Thinspiration, fitspiration and finding fault

In March of this year, Pinterest - y’know, that online cork board that stay-at-home moms in America use to document their must-have wallpapers - updated its acceptable use policy, moving to prohibit pins that actively encourage self-abuse and self-harm, including (but not limited to) eating disorders such as anorexia and (its lesser-known sister and butt of many overfeeding jokes) bulimia.
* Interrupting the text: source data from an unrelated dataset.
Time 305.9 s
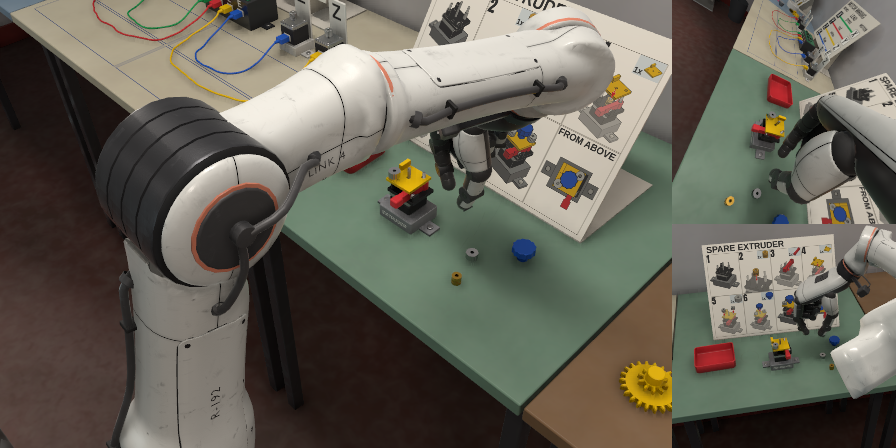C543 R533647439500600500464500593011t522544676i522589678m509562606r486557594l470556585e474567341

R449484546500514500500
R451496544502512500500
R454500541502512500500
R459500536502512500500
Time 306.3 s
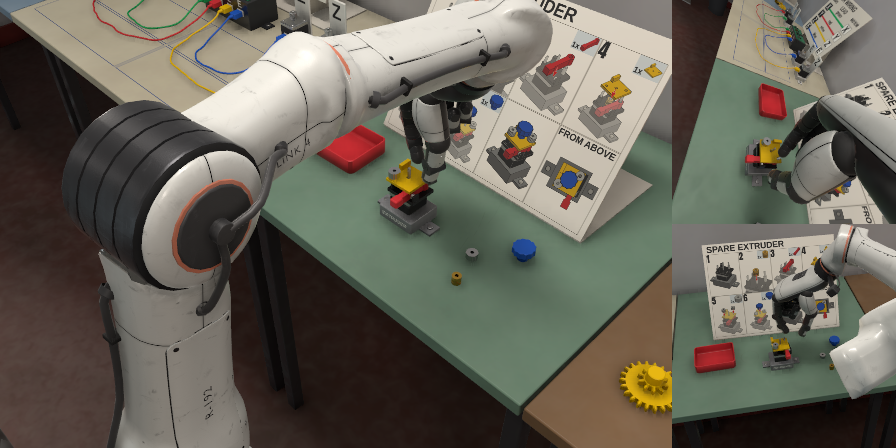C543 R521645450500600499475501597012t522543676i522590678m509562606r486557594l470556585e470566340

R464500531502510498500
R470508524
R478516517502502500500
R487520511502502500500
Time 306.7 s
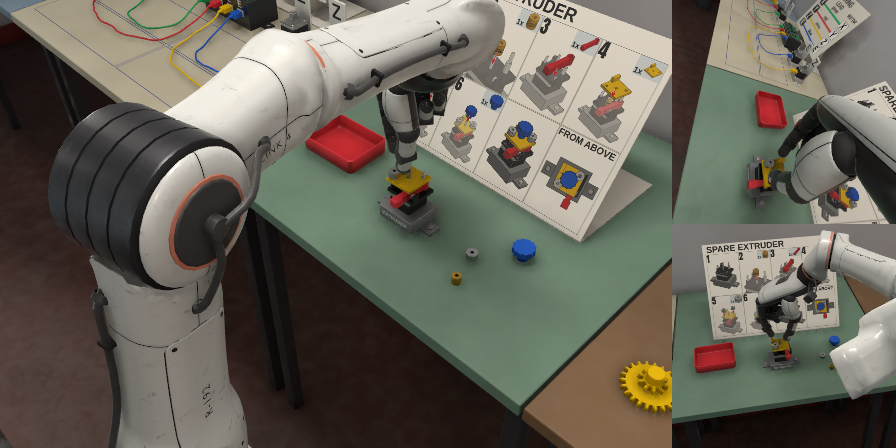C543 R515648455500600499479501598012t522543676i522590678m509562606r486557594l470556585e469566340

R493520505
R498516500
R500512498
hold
It was following the lead of Tumblr, a blogging platform largely used for displaying photographs, which, in March 2011, released a statement implementing a new “policy against pro self-harm blogs”. Tumblr suggested that, when a user searched for tags like “thinspiration”, “thinspo” and “proana” (pro-anorexia), a public service announcement would pop up that read: “Eating disorders can cause serious health problems, and at their most severe can be life-threatening. Please contact the [resource organization] at [helpline number] or [website].” *

It brings up so many big questions - should sites such as Tumblr, Pinterest and Wordpress seek to prohibit people’s expression, interests and inspirations, even if they disagree with said items? Can censoring imagery really help curb eating disorders?

I think about this a lot; eating disorders are, say psychologists, mostly to do with control - which is a handy line trotted out by the fashion media whenever they’re accused of glorifying ultra-slim female bodies. But can it be true that what we consume visually has nothing to do with how we feel about our own bodies?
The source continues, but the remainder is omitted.